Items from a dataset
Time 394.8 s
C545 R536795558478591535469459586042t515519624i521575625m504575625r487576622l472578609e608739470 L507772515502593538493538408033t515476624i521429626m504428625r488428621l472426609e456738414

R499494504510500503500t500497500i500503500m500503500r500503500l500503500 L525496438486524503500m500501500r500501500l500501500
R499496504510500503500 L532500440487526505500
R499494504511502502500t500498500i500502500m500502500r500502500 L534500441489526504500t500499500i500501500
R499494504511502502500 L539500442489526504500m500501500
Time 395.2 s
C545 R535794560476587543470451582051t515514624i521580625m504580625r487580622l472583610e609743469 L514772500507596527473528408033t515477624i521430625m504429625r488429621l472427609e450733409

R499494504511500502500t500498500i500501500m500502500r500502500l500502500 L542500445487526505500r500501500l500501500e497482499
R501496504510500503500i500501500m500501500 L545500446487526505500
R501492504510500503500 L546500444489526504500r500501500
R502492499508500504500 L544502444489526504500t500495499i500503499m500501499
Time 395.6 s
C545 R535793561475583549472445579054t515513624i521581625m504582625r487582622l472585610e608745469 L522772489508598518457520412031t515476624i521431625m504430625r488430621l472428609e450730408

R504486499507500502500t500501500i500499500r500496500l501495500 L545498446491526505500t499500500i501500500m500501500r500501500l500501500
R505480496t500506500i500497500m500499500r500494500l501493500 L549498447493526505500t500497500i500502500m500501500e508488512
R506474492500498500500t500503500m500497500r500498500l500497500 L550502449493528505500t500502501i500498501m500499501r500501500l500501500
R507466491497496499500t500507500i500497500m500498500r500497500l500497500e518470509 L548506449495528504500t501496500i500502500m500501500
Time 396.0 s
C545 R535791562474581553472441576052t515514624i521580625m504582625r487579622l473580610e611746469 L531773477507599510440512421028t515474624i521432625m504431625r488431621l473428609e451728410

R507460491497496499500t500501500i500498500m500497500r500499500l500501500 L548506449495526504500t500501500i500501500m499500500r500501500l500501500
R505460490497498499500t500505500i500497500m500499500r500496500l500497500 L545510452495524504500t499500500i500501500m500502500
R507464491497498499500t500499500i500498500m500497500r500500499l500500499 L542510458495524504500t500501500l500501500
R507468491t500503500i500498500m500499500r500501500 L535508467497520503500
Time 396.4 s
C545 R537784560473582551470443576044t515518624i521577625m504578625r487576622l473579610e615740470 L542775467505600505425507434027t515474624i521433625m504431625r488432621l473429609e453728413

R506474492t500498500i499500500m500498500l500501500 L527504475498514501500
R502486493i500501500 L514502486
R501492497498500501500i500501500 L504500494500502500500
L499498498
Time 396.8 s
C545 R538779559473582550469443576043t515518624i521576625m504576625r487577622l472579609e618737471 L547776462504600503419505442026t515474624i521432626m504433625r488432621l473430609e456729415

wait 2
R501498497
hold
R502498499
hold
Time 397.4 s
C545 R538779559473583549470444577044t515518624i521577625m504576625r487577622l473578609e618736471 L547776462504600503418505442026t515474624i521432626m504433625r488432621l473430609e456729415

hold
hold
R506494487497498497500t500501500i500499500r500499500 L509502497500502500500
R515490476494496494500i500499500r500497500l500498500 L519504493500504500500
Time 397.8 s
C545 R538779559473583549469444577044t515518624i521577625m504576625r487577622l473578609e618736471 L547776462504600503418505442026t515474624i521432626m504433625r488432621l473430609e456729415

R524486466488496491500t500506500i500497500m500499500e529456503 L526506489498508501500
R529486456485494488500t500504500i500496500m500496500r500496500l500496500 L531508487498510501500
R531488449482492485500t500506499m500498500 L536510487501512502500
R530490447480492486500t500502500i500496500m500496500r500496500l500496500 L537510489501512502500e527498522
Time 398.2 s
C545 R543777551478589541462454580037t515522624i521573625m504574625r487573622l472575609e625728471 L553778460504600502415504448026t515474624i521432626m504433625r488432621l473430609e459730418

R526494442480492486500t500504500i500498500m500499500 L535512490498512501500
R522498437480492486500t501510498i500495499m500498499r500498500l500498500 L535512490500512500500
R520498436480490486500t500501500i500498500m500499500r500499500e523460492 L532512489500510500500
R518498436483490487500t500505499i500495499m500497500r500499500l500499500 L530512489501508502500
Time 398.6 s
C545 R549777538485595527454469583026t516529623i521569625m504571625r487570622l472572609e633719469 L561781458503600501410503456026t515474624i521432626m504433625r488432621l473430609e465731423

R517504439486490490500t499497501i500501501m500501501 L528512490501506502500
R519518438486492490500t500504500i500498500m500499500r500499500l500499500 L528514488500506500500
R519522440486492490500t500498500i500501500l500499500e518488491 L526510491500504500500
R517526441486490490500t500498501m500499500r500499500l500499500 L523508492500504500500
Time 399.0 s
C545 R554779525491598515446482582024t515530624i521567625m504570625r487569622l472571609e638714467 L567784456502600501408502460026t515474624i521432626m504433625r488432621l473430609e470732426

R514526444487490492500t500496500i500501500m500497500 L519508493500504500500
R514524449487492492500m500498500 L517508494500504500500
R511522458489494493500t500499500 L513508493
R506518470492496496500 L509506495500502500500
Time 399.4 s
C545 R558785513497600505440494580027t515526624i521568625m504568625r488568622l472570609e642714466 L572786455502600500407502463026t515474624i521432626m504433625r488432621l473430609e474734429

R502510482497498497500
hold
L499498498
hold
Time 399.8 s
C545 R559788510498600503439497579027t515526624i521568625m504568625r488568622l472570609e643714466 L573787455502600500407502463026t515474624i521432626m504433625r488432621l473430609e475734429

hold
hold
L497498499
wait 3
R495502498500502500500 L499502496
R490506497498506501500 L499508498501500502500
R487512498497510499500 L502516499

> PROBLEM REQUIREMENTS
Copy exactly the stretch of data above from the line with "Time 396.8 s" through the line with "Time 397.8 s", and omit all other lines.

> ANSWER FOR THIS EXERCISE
Time 396.8 s
C545 R538779559473582550469443576043t515518624i521576625m504576625r487577622l472579609e618737471 L547776462504600503419505442026t515474624i521432626m504433625r488432621l473430609e456729415

wait 2
R501498497
hold
R502498499
hold
Time 397.4 s
C545 R538779559473583549470444577044t515518624i521577625m504576625r487577622l473578609e618736471 L547776462504600503418505442026t515474624i521432626m504433625r488432621l473430609e456729415

hold
hold
R506494487497498497500t500501500i500499500r500499500 L509502497500502500500
R515490476494496494500i500499500r500497500l500498500 L519504493500504500500
Time 397.8 s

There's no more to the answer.